ER Charm
My four year old has figured out how to charm the women-folk apparently. This discovery happened at our local emergency room last night.
As we were worked on our floors yesterday (let me clarify – as my husband worked and I supervised), G somehow fell off the chair and hit his head. He ran to me, I felt his head and felt nothing, so comforted him and sent him on his way.
I then ran a couple of errands for Chris. (My supervisory role is demanding that way.) When I finally returned home to stay a couple of hours later, I noticed blood on the couch and immediately checked G’s head. Yup, a nice lump that was still bleeding. A quick call to the ped’s office revealed that they had already taken their last patient for the day and they advised me to take him to the ER.
I knew everything would be fine, but better safe than sorry. (No vomiting, no passing out, no wierd behavior other than being a four-year-old boy…) I dreaded the drama that comes when you try to take care of his boo-boos. He screams the house down. I was imagining the army of medical personnel who would be called to restrain a writhing four year old boy just so they could clean up his head wound.

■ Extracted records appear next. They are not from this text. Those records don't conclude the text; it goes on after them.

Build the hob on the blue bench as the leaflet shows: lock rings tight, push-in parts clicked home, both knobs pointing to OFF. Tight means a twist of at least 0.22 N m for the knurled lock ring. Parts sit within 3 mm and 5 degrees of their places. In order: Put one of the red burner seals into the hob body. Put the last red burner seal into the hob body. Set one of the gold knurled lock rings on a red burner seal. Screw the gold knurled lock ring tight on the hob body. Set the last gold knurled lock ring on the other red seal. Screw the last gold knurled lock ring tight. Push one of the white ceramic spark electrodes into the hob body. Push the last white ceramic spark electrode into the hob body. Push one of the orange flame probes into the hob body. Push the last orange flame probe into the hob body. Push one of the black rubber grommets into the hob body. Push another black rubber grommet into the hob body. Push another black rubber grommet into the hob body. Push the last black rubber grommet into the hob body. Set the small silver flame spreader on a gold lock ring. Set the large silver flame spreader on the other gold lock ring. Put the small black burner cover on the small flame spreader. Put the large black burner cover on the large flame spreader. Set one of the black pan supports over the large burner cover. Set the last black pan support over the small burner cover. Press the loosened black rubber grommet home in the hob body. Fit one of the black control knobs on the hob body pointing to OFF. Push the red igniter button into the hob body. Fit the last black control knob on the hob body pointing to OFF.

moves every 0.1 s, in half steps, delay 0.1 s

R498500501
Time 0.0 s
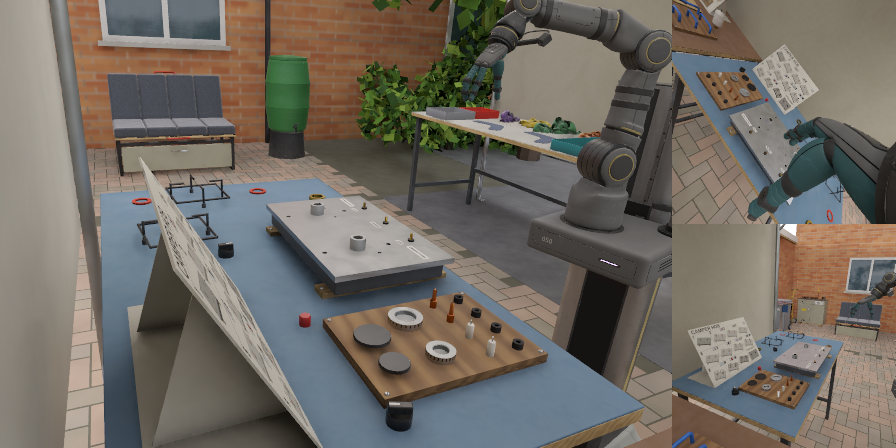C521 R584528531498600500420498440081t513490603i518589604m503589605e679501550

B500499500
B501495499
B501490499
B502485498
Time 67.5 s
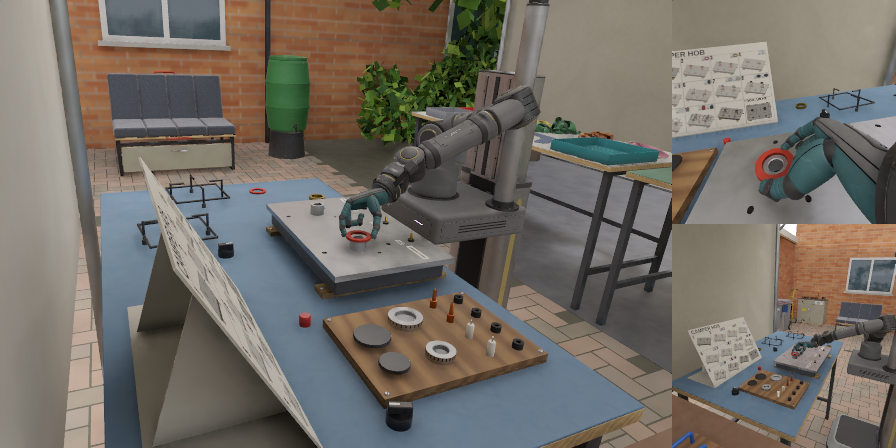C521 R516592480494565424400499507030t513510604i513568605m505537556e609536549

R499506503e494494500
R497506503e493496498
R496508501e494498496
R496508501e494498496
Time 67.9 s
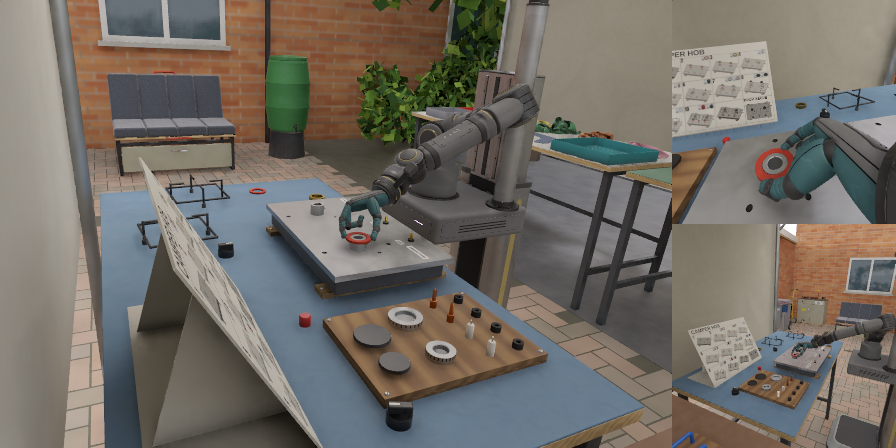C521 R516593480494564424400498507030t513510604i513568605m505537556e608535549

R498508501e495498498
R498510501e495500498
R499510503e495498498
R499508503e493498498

We are fortunate to live close to a modern and new (ie paperless, how cool is that?) ER and I braced myself for the onslaught of cold and flu germs living there and walked in. G turned on the sniffles and shaky chin and random tear down the cheek as I checked him in. We got our cool blue matching ID bracelets and were called into triage a couple of minutes later.
And boy did he work it. More quivering chin, random tear, hiccup. Very sad face. She’d ask a question and he’d look down with the saddest face in all creation and s….l….o….w….l…y shake his head no. Or Yes. Or “Does it hurt a little or a lot?” He’d look up and sniff and say in a little voice, “A lot.”

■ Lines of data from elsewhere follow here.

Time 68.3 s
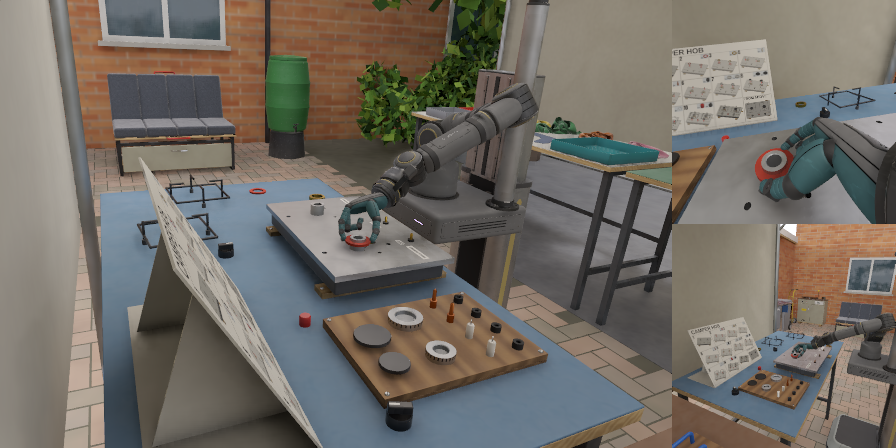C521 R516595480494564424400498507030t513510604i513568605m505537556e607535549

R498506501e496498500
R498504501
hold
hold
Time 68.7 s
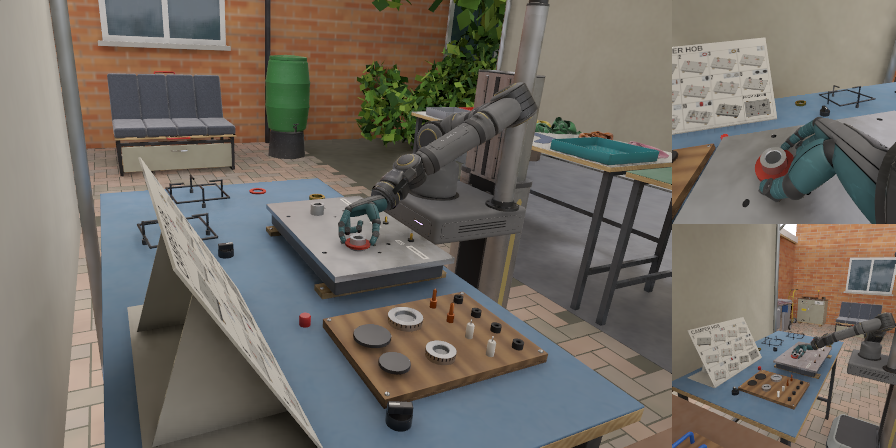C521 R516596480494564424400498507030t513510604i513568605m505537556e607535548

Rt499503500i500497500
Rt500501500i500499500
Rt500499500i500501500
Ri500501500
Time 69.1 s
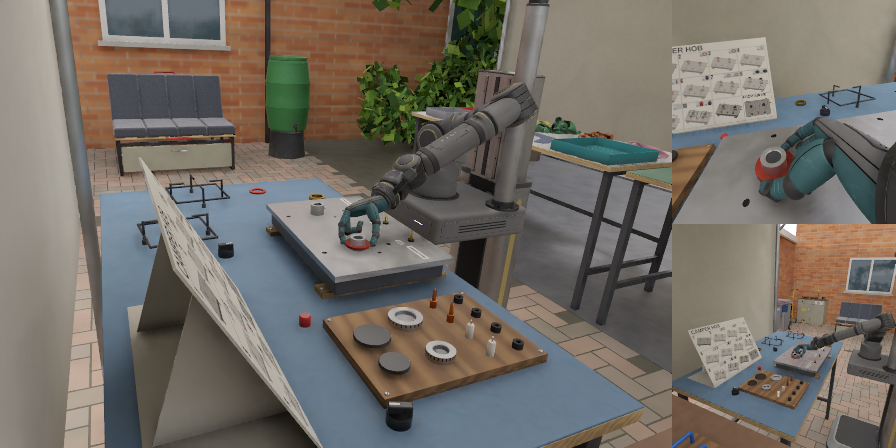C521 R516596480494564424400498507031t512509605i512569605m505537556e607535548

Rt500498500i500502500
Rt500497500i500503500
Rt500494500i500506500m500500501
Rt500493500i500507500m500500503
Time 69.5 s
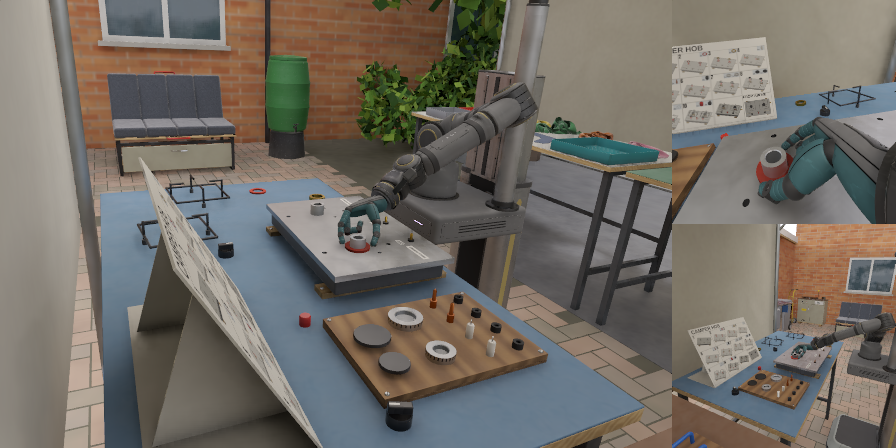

She let us know how long it would be before we’d probably be called (not long) and I asked G to tell her “thank you.” He sadly shook his head “no.” Slowly, sadly, dramatically.
A head injury is the only time I’ll let him get away with that!
We headed back out to the main waiting room where he sat right down and made himself content at one of those play tables with the maddening wood beads and metals tubes that go nowhere and everywhere all at the same time. Soon enough his name was called, and mommy and son with the oh-so-cool matching blue bracelets (G thought it was a crime that mommy’s wasn’t purple) headed back to the Express Care section of the ER with John, the tech/nurse (I don’t remember his credentials).
G was all seriousness and smiles. Tears were gone.
Huh? Had anyone seen my son? The dramatic one?
He sat right down on the bed and pointed out yet another television in this fascinating place full of televisions. John came right back in with the right stuff to wash out the mess on the back of his head…
…and G never budged. Or cried. He chattered away about bumping his head and the color of the shirt to the color of the towel (because we have different colors at home, you know). Then the doctor-with-zero-bedside-manner came in and took a look at G’s head and poked and prodded and squeezed – goodness, my head was hurting after all that! G was stellar – he never once complained.
I was a proud mommy. A stunned mommy, but a proud mommy.
The doctor-with-no-smile then decided to glue his little wound so it would stop bleeding then we could be on our way. I told G that it would be kind of like glueing his homework, which we had done that afternoon. G then launches into a whole new dialogue about the letter “F” (our homework from that day) to the doctor-with-no-kid-conversation-skills and Mommy served as a pseudo-translator and conversation partner.
With the glue firmly stuck in place, we paid and headed home, but we made the obligatory ice cream stop first.
This mommy is now wise to this kid’s charm with the ladies. Watch out world.